Suikast zanlıları O.G. ve A.A’nın “Erdal Erdoğan yaptırmadı” diyerek ifadelerini değiştirmelerine rağmen Erdoğan tutuklanınca, beldede yeniden başkan vekilliği seçimi gündeme geldi. Ancak bir skandal da bu seçim sürecinde yaşandı.
Bu kez adam kaçırma
Başkan ve 9 üyeden oluşan Belediye Meclisi’nden iki kişinin ölüm ve tutuklanma nedeniyle ayrılması üzerine 4’er Ak Partili ve MHP’li önceki gün seçim yapmak için toplandı, daha doğrusu toplanamadı. Çünkü Ak Partili üyelerden Cemal Çetin, bir gün önce bazı kişilerce kaçırıldı. Çetin, kendisi olmadığı sırada yapılan seçimin ardından sağ salim bulunurken, kendisini kaçıran M.K., D.Ö., Y.B. ile H.T. yakalandı. Çetin yaşadıklarını Milliyet’e şöyle anlattı.
“Belediye Meclisi üyelerinin kaçırılacağı halk arasında konuşuluyordu. Ama ben olacağım aklıma hiç gelmedi. Silahlı üç kişi yolumu kesti. Siyah bir Tempra’yla kaçırdılar. Bana ‘Sana zarar vermeyeceğiz. Seçim bittikten sonra bırakacağız. Direnmezsen canın yanmaz’ dediler.
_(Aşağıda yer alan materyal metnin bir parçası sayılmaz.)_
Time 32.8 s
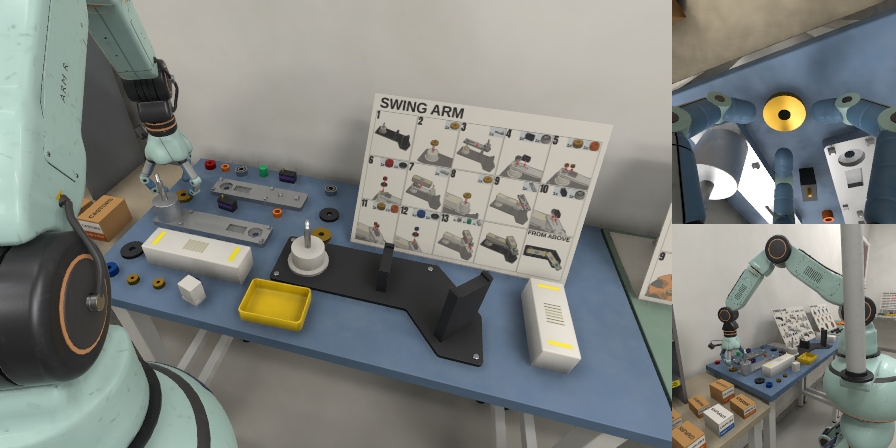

Daha önce karşılaşmıştım bu adamlarla. Telefonla bir yerle konuştular. Birbirlerine ‘Abi yandık kameraya alınmışız. Evlerimizi basmışlar’ dediler. Bana iyi davrandılar. Seçimden sonra beni bıraktılar.”
4 üyeyle seçim
Ak Partililer tarafından Çetin’i kaçırmayı planlamakla suçlanan MHP’li Cengiz Arslan ise iddiaları reddediyor:
“Bu, AKP’lilerin komplosu. Kaçırma olunca suçlu otomatikman biz gözükecektik. Öyle de yaptılar. Biz kimseyi kaçırmadık. Onlar gibi katil de değilim. Koltuk için adam öldürmedik. Mart 2009 seçimlerini kazanmamızı bir türlü hazmedemediler. Kavganın sebebi bu.”
Çetin’in seçime gelmemesi üzerine geçici başkan vekilliği yapan Memduh Bağrıaçık, toplantıya katılan 7 üyeye seçimin 18 Nisan’a ertelendiğini duyuruyor. Ancak MHP’liler seçimin yapılmasını istiyor. Bağrıaçık toplantı kayıtlarını yanına alarak salonu terk ederken, MHP’liler seçimi devam ettiriyor ve Arslan’ı başkan vekilliğine seçiyor.
İki parti de İl Seçim Kurulu’nun kararını beklerken, kasabadaki yoğun güvenlik önlemleri de gözümüzden kaçmadı. Jandarma kasabanın giriş-çıkışlarını kontrol altına almış durumda. Barikat oluşturan jandarma yetkilileri “Kasaba günlerdir yatışmadı. Civar bölgelerden de destek aldık. Sürekli nöbetteyiz” diyor.
Hacılar’ın yaşlıları, “Eskiden yokluktan çarıkla dolaşırdık. Şimdi zenginlik var ama paylaşamıyorlar” diyor.
MHP’li Belediye Başkanı Memduh Bodur’un öldürülmesi üzerine gerilim tırmandı.